You may want to do a few runs of Spybot Search and Destroy. If after three runs it is unable to remove an infestation (and you fail to do it manually) consider a re-install.
Another suggestion: Combofix is a very powerful removal tool when rootkits prevent other things from running or installing.
Using multiple scan engines can certainly help to find malwares best hidden, but it’s a fastidious task and a good backup/restore strategy will be more efficient and secure.
Bonus: There is an interesting video series beginning with, “Understanding and Fighting Malware: Viruses, Spyware” with Mark Russinovich, the creator of Sysinternals ProcessExplorer & Autoruns, about malware cleaning.

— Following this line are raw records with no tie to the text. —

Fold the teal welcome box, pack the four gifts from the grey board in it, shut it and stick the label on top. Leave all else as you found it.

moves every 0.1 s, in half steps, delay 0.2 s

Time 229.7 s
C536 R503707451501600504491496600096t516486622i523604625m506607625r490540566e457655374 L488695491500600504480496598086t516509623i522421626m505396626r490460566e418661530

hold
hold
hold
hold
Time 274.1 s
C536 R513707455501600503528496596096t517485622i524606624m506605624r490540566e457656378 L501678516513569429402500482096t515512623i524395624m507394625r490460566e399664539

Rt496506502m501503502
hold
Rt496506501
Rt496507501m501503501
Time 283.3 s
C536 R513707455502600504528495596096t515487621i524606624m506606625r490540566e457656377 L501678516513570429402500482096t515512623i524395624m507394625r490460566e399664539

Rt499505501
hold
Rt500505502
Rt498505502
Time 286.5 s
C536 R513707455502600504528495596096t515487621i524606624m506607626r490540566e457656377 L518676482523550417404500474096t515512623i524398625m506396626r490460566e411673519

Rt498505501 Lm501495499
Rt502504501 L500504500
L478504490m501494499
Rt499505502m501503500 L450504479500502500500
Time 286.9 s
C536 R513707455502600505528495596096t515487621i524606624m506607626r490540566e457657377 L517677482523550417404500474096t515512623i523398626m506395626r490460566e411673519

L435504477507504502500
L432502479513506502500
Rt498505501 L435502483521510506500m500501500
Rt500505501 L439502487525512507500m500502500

There are some great malware-fighting tips in Jeff Atwood’s “How to Clean Up a Windows Spyware Infestation”. Here’s the basic process (be sure to read through the blog post for screenshots and other details that this summary glosses over):
- Stop any spyware currently running. Windows’ builtin Task Manager won’t cut it; get Sysinternals Process Explorer.
- Run Process Explorer.
- Sort the process list by Company Name.
- Kill any processes that don’t have a Company Name (excluding DPCs, Interrupts, System, and System Idle Process), or that have Company Names that you don’t recognize.
- Stop the spyware from restarting the next time the system is booted. Again, Windows’ builtin tool, MSconfig, is a partial solution, but Sysinternals AutoRuns is the tool to use.
- Run AutoRuns.
- Go through the entire list. Uncheck suspicious entries — those with blank Publisher names or any Publisher name you don’t recognize.
- Now reboot.
- After rebooting, recheck with Process Explorer and AutoRuns. If something “comes back”, you’ll have to dig deeper.
- In Jeff’s example, one something that came back was a suspicious driver entry in AutoRuns. He talks through tracking down the process that loaded it in Process Explorer, closing the handle, and physically deleting the rogue driver.
- He also found an oddly-named DLL file hooking into the Winlogon process, and demonstrates finding and killing the process threads loading that DLL so that AutoRuns can finally remove the entries.